Tomato Basil & Sausage Gnocchi Soup


I went rogue with my recipe for tomato basil and tortellini soup.. made it dairy and gluten free! I switched the half and half for coconut cream and the tortellini for g-free gnocchi. This soup sets up and even freezes well so you can make a huge batch ahead of time and freeze for later. 

Here's what you need: 

  • 3 large beefsteak tomatoes - quartered
  • 1 medium yellow onion - diced
  • 4 large cloves of garlic - pressed
  • 1 large can of tomato sauce 
  • 1 pkg of Italian sausage 
  • 1 pkg of Cappellos gluten free gnocchi
  • 1/2 cup Califia Farms better half creamer 
  • 1/2 cup fresh basil - chopped
  • 2 tbsp butter
  1. Preheat the oven to 400 degrees. 
  2. Place the tomatoes on a baking sheet and roast on 400 for about 30-35 minutes or until the skin is wrinkled. 
  3. Brown the sausage in a dutch oven. Drain the meat on a plate with a paper towel but leave a little bit of fat in the bottom of the pan. 

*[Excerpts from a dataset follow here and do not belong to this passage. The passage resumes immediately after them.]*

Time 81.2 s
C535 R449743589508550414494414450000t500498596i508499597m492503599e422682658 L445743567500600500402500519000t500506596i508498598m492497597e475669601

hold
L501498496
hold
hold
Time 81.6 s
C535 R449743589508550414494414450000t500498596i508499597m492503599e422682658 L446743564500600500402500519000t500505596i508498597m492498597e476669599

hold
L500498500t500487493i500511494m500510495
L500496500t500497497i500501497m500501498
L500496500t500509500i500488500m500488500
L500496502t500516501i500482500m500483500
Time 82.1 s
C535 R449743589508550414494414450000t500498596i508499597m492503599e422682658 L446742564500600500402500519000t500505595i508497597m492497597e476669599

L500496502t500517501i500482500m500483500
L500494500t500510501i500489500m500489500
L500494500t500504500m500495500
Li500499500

  4. Add 2 tbsp of butter into the pan and melt. 
  5. Saute the onions in the butter/fat and then throw in the garlic. Cook for 2 minutes, stirring so the garlic doesn't burn. 
  6. Throw in the roasted tomatoes and the tomato sauce. Fill the tomato sauce can halfway with water and add it to the pot. 

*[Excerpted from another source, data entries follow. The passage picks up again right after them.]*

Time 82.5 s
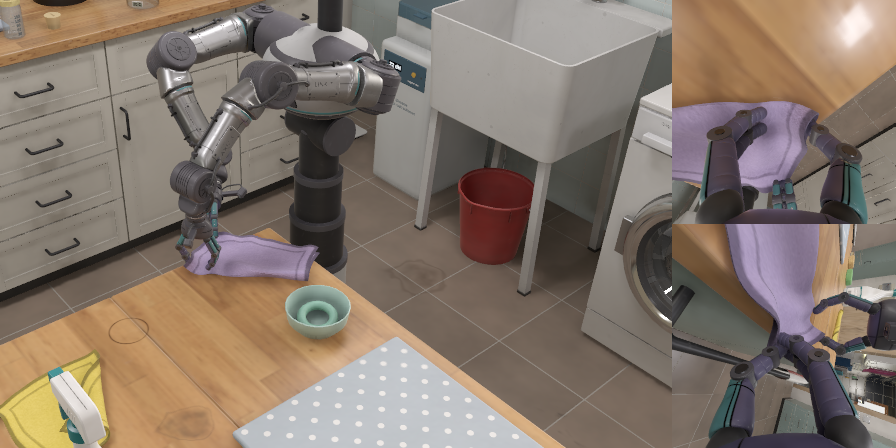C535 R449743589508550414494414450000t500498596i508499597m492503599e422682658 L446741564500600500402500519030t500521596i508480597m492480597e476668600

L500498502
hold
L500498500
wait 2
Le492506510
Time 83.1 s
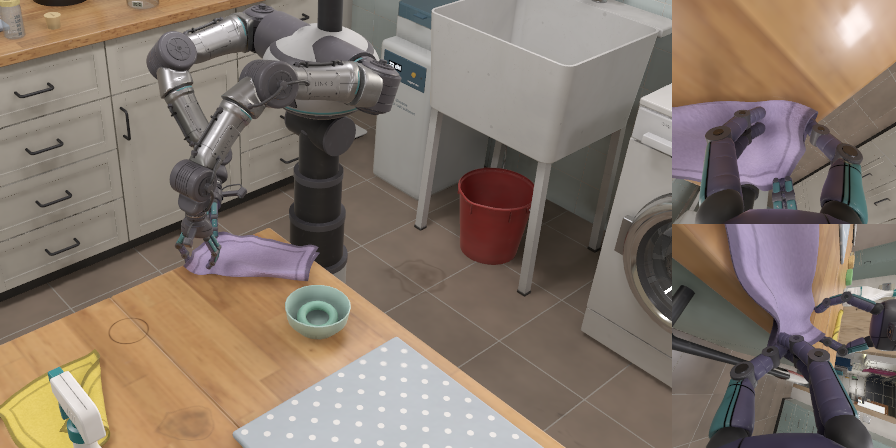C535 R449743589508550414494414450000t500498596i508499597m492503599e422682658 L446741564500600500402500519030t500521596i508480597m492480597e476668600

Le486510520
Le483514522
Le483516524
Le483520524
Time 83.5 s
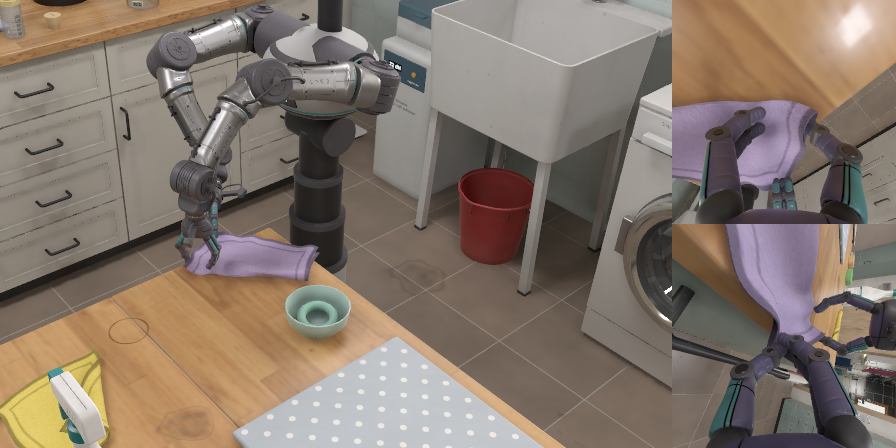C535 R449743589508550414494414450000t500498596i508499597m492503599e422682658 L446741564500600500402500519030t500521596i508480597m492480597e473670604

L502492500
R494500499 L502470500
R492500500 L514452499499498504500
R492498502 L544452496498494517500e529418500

  7. Bring the mixture to a slow boil and then turn the heat to low. 
  8. Using the immersion blender (or you can ladle it out into an actual blender) blend the soup mixture until pureed. 
  9. Bring a pot of water to a boil and add the gnocchi. Boil for about 3 minutes, until the gnocchi float and then take them out with a strainer and add then to the soup. ( I ended up frying them a little in a skillet to make the outsides crispy.) 
  10. Add the sausage, basil and creamer and stir until combined. 
  11. Serve it up in a bowl and enjoy!